My part in Bolton’s downfall

Now I know that most of you will consider Johnnie Jackson’s excellent goal yesterday as the turning point , but I beg to differ .
The real turning point came when , bouyed by 2 pints of pre-match strong lager, I managed single handedly ( well with the support of me homeboys around me) to get that number 18 booked for nothing more dangerous than a ‘coming together’ .
Now I’m not that great on detail ,so I can’t even tell you who the coming together was with . It might have been Harriot , but no matter , the important thing was how it transformed me into Bill Bixby ( that incredible green thing with the torn shirt)
Enraged by our rather calamitous showing to that point , I leapt to my feet and screamed , shouted and stamped about this injustice until referee Kettle could stand no more- I left him with no choice , a middle aged man’s rage had to be quenched and No 18 went into the book ………………………….the rest is history .

It was only on the trip home that my son turned to me and said ‘ Dad I think you won that game for us with that booking ‘ that I realised the full extent of my role .

Even Doogie Freedman recognised it in his after match comments when he made veiled barbs that the crowd got behind Charlton – come on Doogie , I think you & I both know what really happened from Block F in the East Stand came a tremendous and sustained roaring that no Kettle could resist.

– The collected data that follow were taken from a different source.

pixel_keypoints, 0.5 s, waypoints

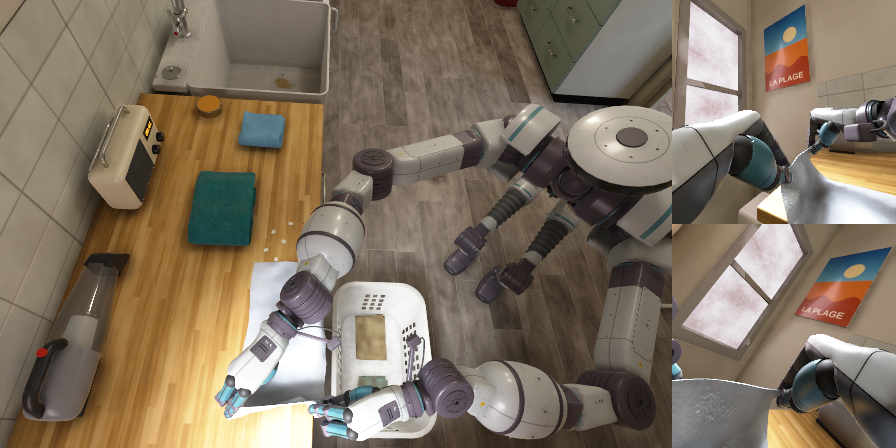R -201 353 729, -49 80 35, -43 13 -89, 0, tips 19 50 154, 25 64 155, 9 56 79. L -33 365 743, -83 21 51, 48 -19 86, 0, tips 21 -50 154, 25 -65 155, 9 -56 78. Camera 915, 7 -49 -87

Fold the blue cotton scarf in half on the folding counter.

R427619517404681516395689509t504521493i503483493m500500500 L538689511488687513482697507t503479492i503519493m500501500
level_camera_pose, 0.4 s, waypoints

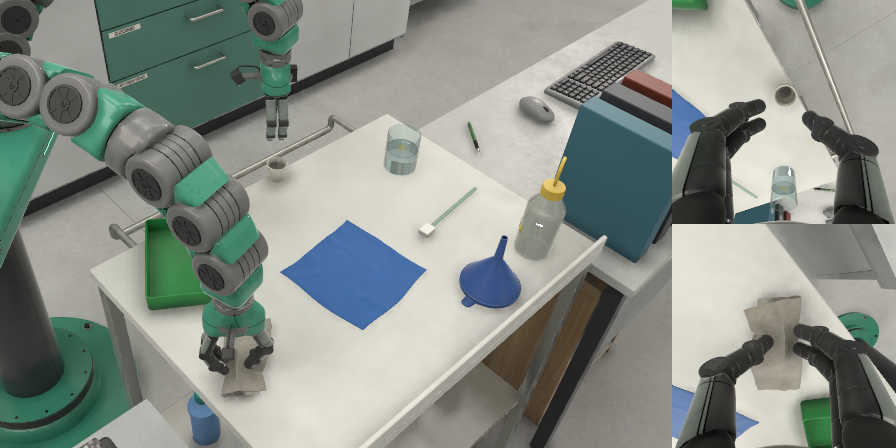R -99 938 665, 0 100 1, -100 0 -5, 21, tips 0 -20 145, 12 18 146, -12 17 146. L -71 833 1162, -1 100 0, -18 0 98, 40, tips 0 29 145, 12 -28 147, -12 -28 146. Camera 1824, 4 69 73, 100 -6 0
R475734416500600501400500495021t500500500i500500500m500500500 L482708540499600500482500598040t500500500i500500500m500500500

Strange that my son complimented me – I wonder what he wants.

Charlton should have moved to the Olympic Stadium

Calm down , I got your attention didn’t I

Following West Ham’s planned & exciting move to the Olympic Stadium , which has the potential to reduce our crowds further , it occurred to me that part of the reason our fans are so out of sorts at the moment is not just the home form , its the lack of a plan , a vision, a statement of intent or indeed any kind of communicated thought from the owners.

We used to have a plan – the Valley was going to become a 36,000 seater stadium , we have seen the artists impressions , we were going to harness the latent support from all the housing development going on in the Thames Gateway corridor . If not , a move to the Greenwich Peninsula was on the cards , a purpose built stadium . We ship in Scandanavians by the plane load via City Airport. Valley Express expands to 800 coaches , Rick Everitt creates Target 40,000 , etc , etc , etc
I know that relegation from the Premiership was a body blow , but surely we should still have a vision and a workable plan to get there by 2016 or whenever.

All businesses of any merit have a plan. Football is a funny business because most clubs rely on one or two very rich shareholders and 5,10 , or 20 thousand very small contributing ‘stakeholders’ . In most cases , but not all , the couple of rich shareholders communicate the bones of the plan to the stakeholders. Not so at Charlton.

All we know is that they aren’t Charlton fans and so we can guess that in all likelihood the plan is to try and sell it for more than they paid for it as soon as possible , Weve certainly seen a procession of relatively swarthy gentleman ushered through the lounges by Mr Slater — ” yes , these people sitting at these tables drinking beer, we aren’t entirely sure who they are but here in England theyre called fans , but in the Board room we call them the mushrooms because we keep them in the dark and feed them – well you now what ……………… anyway, look over there thats called a table and those things gathered around it are called chairs and I’m pretty sure this red thing we are standing on is called a carpet – Well thats the tour over , could you just make the cheque payable to TJ & Cashy , Bank of Bolivia , Cayman Islands branch

Renew your season tickets – thats an order !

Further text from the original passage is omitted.